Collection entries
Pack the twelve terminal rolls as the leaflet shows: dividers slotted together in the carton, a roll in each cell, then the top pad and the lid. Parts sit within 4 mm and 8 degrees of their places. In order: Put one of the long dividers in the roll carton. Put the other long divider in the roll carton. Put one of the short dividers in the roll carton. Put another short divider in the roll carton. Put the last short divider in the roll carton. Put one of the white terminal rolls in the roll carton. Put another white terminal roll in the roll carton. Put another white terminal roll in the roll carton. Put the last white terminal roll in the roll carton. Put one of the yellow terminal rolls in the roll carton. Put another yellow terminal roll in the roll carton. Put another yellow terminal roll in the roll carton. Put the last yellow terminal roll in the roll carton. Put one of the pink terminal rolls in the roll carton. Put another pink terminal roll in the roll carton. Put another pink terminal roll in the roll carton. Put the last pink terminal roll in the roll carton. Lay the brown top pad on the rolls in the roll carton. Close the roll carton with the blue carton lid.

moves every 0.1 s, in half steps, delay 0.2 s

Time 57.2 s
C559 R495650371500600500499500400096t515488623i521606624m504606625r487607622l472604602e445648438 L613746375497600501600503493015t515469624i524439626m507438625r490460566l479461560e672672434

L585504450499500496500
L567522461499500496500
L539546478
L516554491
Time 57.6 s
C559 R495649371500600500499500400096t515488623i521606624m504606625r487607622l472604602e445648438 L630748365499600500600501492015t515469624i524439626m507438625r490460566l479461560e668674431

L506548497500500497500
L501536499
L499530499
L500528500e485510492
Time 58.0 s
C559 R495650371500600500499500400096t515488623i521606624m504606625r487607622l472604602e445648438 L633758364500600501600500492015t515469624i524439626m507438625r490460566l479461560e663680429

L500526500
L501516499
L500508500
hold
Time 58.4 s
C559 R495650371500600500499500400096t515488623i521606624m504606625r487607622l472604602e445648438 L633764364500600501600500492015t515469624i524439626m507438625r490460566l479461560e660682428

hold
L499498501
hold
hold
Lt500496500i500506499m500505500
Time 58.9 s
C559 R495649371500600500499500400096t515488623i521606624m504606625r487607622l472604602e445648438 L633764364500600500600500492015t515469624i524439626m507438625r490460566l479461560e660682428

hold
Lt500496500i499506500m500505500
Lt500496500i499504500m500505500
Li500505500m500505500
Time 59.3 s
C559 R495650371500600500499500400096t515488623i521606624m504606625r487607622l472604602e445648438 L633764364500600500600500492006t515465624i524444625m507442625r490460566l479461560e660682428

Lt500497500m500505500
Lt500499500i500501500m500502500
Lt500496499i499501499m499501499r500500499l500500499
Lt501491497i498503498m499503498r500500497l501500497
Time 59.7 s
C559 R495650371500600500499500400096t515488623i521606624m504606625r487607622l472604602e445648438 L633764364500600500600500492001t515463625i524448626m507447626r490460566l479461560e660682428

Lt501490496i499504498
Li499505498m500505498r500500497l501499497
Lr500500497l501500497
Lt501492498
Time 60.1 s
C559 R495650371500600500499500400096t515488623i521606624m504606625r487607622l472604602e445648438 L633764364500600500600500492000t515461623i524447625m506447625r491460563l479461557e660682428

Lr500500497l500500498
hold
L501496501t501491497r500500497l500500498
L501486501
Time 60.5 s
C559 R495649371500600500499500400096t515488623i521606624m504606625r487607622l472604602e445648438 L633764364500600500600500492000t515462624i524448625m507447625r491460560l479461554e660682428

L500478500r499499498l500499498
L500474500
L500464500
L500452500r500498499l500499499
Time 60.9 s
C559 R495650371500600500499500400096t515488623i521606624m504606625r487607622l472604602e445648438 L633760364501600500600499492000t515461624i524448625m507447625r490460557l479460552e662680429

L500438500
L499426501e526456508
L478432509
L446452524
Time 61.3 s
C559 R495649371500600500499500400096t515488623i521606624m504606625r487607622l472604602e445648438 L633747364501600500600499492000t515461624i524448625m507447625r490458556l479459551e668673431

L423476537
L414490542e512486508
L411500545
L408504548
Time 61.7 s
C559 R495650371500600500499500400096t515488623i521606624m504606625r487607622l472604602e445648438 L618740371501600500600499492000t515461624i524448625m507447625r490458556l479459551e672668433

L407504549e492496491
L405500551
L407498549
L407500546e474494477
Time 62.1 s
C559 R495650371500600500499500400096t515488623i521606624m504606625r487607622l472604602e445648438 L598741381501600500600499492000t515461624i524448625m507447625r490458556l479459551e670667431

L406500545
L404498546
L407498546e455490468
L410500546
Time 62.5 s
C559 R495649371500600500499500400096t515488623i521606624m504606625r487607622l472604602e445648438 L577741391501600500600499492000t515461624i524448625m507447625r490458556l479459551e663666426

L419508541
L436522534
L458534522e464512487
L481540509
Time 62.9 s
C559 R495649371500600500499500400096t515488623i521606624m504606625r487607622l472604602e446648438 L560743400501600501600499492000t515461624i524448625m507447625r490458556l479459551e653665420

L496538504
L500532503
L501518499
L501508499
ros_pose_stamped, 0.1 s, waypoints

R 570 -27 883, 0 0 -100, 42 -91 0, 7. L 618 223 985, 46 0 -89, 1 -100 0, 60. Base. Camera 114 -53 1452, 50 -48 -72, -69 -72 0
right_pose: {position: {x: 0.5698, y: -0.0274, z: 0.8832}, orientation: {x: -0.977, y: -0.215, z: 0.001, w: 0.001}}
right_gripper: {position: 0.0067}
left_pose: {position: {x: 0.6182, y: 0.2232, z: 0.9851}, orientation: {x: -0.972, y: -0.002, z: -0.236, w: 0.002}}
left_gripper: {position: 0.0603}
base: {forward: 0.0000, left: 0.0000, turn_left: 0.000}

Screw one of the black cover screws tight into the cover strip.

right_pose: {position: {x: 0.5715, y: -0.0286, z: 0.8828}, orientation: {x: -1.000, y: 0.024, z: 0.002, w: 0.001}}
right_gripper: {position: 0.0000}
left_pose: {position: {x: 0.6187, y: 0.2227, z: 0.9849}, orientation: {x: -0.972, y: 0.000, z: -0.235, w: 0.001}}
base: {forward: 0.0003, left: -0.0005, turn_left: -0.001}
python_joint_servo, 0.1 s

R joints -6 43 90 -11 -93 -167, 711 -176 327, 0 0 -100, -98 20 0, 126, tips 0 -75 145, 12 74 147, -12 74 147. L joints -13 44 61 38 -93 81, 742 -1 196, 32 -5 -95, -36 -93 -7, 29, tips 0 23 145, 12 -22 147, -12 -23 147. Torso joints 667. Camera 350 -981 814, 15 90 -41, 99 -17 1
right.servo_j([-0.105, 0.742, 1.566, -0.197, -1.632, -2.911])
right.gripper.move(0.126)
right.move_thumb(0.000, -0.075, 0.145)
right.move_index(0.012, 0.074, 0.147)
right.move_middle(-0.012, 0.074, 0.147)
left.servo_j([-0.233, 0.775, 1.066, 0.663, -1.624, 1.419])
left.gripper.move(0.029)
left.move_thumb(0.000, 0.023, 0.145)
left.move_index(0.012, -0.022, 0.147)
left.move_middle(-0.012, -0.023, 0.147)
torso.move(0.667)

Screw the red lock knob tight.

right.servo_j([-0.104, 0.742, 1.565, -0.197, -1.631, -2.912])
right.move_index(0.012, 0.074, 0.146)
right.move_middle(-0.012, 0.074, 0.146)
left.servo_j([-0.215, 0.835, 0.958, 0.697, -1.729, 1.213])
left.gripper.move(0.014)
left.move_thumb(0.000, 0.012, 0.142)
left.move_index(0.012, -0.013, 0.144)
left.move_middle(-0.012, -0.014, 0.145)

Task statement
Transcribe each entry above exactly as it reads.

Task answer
Pack the twelve terminal rolls as the leaflet shows: dividers slotted together in the carton, a roll in each cell, then the top pad and the lid. Parts sit within 4 mm and 8 degrees of their places. In order: Put one of the long dividers in the roll carton. Put the other long divider in the roll carton. Put one of the short dividers in the roll carton. Put another short divider in the roll carton. Put the last short divider in the roll carton. Put one of the white terminal rolls in the roll carton. Put another white terminal roll in the roll carton. Put another white terminal roll in the roll carton. Put the last white terminal roll in the roll carton. Put one of the yellow terminal rolls in the roll carton. Put another yellow terminal roll in the roll carton. Put another yellow terminal roll in the roll carton. Put the last yellow terminal roll in the roll carton. Put one of the pink terminal rolls in the roll carton. Put another pink terminal roll in the roll carton. Put another pink terminal roll in the roll carton. Put the last pink terminal roll in the roll carton. Lay the brown top pad on the rolls in the roll carton. Close the roll carton with the blue carton lid.

moves every 0.1 s, in half steps, delay 0.2 s

Time 57.2 s
C559 R495650371500600500499500400096t515488623i521606624m504606625r487607622l472604602e445648438 L613746375497600501600503493015t515469624i524439626m507438625r490460566l479461560e672672434

L585504450499500496500
L567522461499500496500
L539546478
L516554491
Time 57.6 s
C559 R495649371500600500499500400096t515488623i521606624m504606625r487607622l472604602e445648438 L630748365499600500600501492015t515469624i524439626m507438625r490460566l479461560e668674431

L506548497500500497500
L501536499
L499530499
L500528500e485510492
Time 58.0 s
C559 R495650371500600500499500400096t515488623i521606624m504606625r487607622l472604602e445648438 L633758364500600501600500492015t515469624i524439626m507438625r490460566l479461560e663680429

L500526500
L501516499
L500508500
hold
Time 58.4 s
C559 R495650371500600500499500400096t515488623i521606624m504606625r487607622l472604602e445648438 L633764364500600501600500492015t515469624i524439626m507438625r490460566l479461560e660682428

hold
L499498501
hold
hold
Lt500496500i500506499m500505500
Time 58.9 s
C559 R495649371500600500499500400096t515488623i521606624m504606625r487607622l472604602e445648438 L633764364500600500600500492015t515469624i524439626m507438625r490460566l479461560e660682428

hold
Lt500496500i499506500m500505500
Lt500496500i499504500m500505500
Li500505500m500505500
Time 59.3 s
C559 R495650371500600500499500400096t515488623i521606624m504606625r487607622l472604602e445648438 L633764364500600500600500492006t515465624i524444625m507442625r490460566l479461560e660682428

Lt500497500m500505500
Lt500499500i500501500m500502500
Lt500496499i499501499m499501499r500500499l500500499
Lt501491497i498503498m499503498r500500497l501500497
Time 59.7 s
C559 R495650371500600500499500400096t515488623i521606624m504606625r487607622l472604602e445648438 L633764364500600500600500492001t515463625i524448626m507447626r490460566l479461560e660682428

Lt501490496i499504498
Li499505498m500505498r500500497l501499497
Lr500500497l501500497
Lt501492498
Time 60.1 s
C559 R495650371500600500499500400096t515488623i521606624m504606625r487607622l472604602e445648438 L633764364500600500600500492000t515461623i524447625m506447625r491460563l479461557e660682428

Lr500500497l500500498
hold
L501496501t501491497r500500497l500500498
L501486501
Time 60.5 s
C559 R495649371500600500499500400096t515488623i521606624m504606625r487607622l472604602e445648438 L633764364500600500600500492000t515462624i524448625m507447625r491460560l479461554e660682428

L500478500r499499498l500499498
L500474500
L500464500
L500452500r500498499l500499499
Time 60.9 s
C559 R495650371500600500499500400096t515488623i521606624m504606625r487607622l472604602e445648438 L633760364501600500600499492000t515461624i524448625m507447625r490460557l479460552e662680429

L500438500
L499426501e526456508
L478432509
L446452524
Time 61.3 s
C559 R495649371500600500499500400096t515488623i521606624m504606625r487607622l472604602e445648438 L633747364501600500600499492000t515461624i524448625m507447625r490458556l479459551e668673431

L423476537
L414490542e512486508
L411500545
L408504548
Time 61.7 s
C559 R495650371500600500499500400096t515488623i521606624m504606625r487607622l472604602e445648438 L618740371501600500600499492000t515461624i524448625m507447625r490458556l479459551e672668433

L407504549e492496491
L405500551
L407498549
L407500546e474494477
Time 62.1 s
C559 R495650371500600500499500400096t515488623i521606624m504606625r487607622l472604602e445648438 L598741381501600500600499492000t515461624i524448625m507447625r490458556l479459551e670667431

L406500545
L404498546
L407498546e455490468
L410500546
Time 62.5 s
C559 R495649371500600500499500400096t515488623i521606624m504606625r487607622l472604602e445648438 L577741391501600500600499492000t515461624i524448625m507447625r490458556l479459551e663666426

L419508541
L436522534
L458534522e464512487
L481540509
Time 62.9 s
C559 R495649371500600500499500400096t515488623i521606624m504606625r487607622l472604602e446648438 L560743400501600501600499492000t515461624i524448625m507447625r490458556l479459551e653665420

L496538504
L500532503
L501518499
L501508499
ros_pose_stamped, 0.1 s, waypoints

R 570 -27 883, 0 0 -100, 42 -91 0, 7. L 618 223 985, 46 0 -89, 1 -100 0, 60. Base. Camera 114 -53 1452, 50 -48 -72, -69 -72 0
right_pose: {position: {x: 0.5698, y: -0.0274, z: 0.8832}, orientation: {x: -0.977, y: -0.215, z: 0.001, w: 0.001}}
right_gripper: {position: 0.0067}
left_pose: {position: {x: 0.6182, y: 0.2232, z: 0.9851}, orientation: {x: -0.972, y: -0.002, z: -0.236, w: 0.002}}
left_gripper: {position: 0.0603}
base: {forward: 0.0000, left: 0.0000, turn_left: 0.000}

Screw one of the black cover screws tight into the cover strip.

right_pose: {position: {x: 0.5715, y: -0.0286, z: 0.8828}, orientation: {x: -1.000, y: 0.024, z: 0.002, w: 0.001}}
right_gripper: {position: 0.0000}
left_pose: {position: {x: 0.6187, y: 0.2227, z: 0.9849}, orientation: {x: -0.972, y: 0.000, z: -0.235, w: 0.001}}
base: {forward: 0.0003, left: -0.0005, turn_left: -0.001}
python_joint_servo, 0.1 s

R joints -6 43 90 -11 -93 -167, 711 -176 327, 0 0 -100, -98 20 0, 126, tips 0 -75 145, 12 74 147, -12 74 147. L joints -13 44 61 38 -93 81, 742 -1 196, 32 -5 -95, -36 -93 -7, 29, tips 0 23 145, 12 -22 147, -12 -23 147. Torso joints 667. Camera 350 -981 814, 15 90 -41, 99 -17 1
right.servo_j([-0.105, 0.742, 1.566, -0.197, -1.632, -2.911])
right.gripper.move(0.126)
right.move_thumb(0.000, -0.075, 0.145)
right.move_index(0.012, 0.074, 0.147)
right.move_middle(-0.012, 0.074, 0.147)
left.servo_j([-0.233, 0.775, 1.066, 0.663, -1.624, 1.419])
left.gripper.move(0.029)
left.move_thumb(0.000, 0.023, 0.145)
left.move_index(0.012, -0.022, 0.147)
left.move_middle(-0.012, -0.023, 0.147)
torso.move(0.667)

Screw the red lock knob tight.

right.servo_j([-0.104, 0.742, 1.565, -0.197, -1.631, -2.912])
right.move_index(0.012, 0.074, 0.146)
right.move_middle(-0.012, 0.074, 0.146)
left.servo_j([-0.215, 0.835, 0.958, 0.697, -1.729, 1.213])
left.gripper.move(0.014)
left.move_thumb(0.000, 0.012, 0.142)
left.move_index(0.012, -0.013, 0.144)
left.move_middle(-0.012, -0.014, 0.145)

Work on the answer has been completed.